I hate damsels in distress!
In no way should this reflect on Thandie Newton, to whom I award best actor. She took the role Towne and Woo created for her and turned it into a believable and sympathetic character. Her ability to emote was the best in the movie. From desire to anger, from fear to despair–I always knew what she was feeling. Her facial expressions also told me what she was thinking. During the movie, she made several important decisions. Somehow her expressions and body language communicated those decisions even before she acted on them. The filmmakers wanted a Bond Girl, but Newton’s talent refused to be so characterized.

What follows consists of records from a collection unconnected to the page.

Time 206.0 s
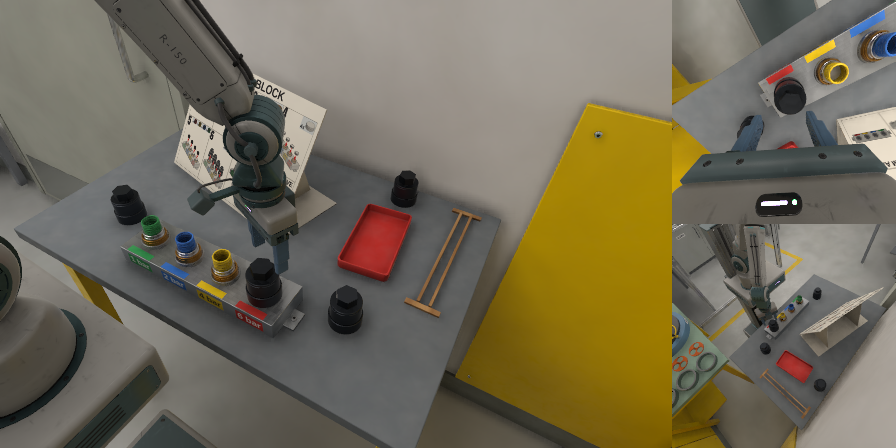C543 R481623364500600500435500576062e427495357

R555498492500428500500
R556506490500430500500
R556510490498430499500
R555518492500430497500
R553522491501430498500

As the Bond Girl, she was the love interest between rivals Ethan Hunt and Sean Ambrose. As the protagonist and antagonist, respectfully, they had enough to fight over without throwing a woman in the mix. Tom Cruise plays Ethan Hunt, the IMF team leader tasked with recovering a deadly test tube virus called Chimera. Sean Ambrose, played by Dougray Scott, a rogue IMF agent, had stolen the virus and its cure and hoped to sell them for millions. Since Ambrose had the same training, skills, and career as Hunt, the rivalry between them is the best element in the film. It was fun watching them trying to best each other. The rivalry led to a major showdown that included gunplay, a motorcycle chase, and a tense knife fight. We go to action films for the action, and MI:2 doesn’t disappoint on that score. As you likely know, Cruise performs his own stunts, and that commitment pays off in our excitement and thrill.

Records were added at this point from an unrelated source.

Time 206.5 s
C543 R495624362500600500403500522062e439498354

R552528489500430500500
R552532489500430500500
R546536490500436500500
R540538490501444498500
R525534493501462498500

Cleaver teamwork distinguishes the Mission: Impossible franchise from other spy franchises, like James Bond or Jason Bourne, but the teamwork in MI:2 was another disappointment. Ving Rhames returned as Luther Stickell. John Polson played Billy Braid, a helicopter pilot Hunt selected for the team. The Bondesque structure left little for Luther and Billy to do. I felt as if scenes were added just to give them screen time. That’s sad for both of them, but it’s particularly sad for Luther, who, next to Hunt, is the only character to appear in all the Mission: Impossible movies.

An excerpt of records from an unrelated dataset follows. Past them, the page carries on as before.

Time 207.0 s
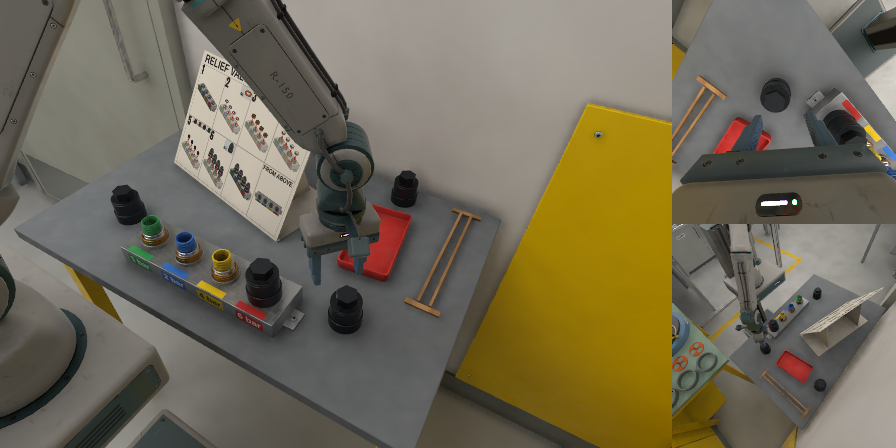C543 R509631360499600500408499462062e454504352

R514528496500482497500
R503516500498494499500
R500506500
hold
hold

As I said in my review for Mission: Impossible (1996), Brian De Palma transformed the 1960s television show into a modern action movie. In Mission: Impossible II, Woo and the other filmmakers looked to define what it means for it to be an action franchise. They borrowed from the James Bond franchise, but that proved to be an ill-conceived approach. James Bond is great, but what makes him great is different than what’s needed from Ethan Hunt and his IMF team. MI:2 is a good movie to see for its action, for the rivalry between Hunt and Ambrose, and for Thandie Newton’s performance, but it feels like a movie outside the franchise. It doesn’t draw from the first movie nor lead into the next. The modern film franchise needs to be something more than a collection of sequels. As the character arc within a movie, they also need to arc over the series, and each movie needs to contribute to that growth. Mission: Impossible II fails to do this. In a word, it’s just another 1980s sequel.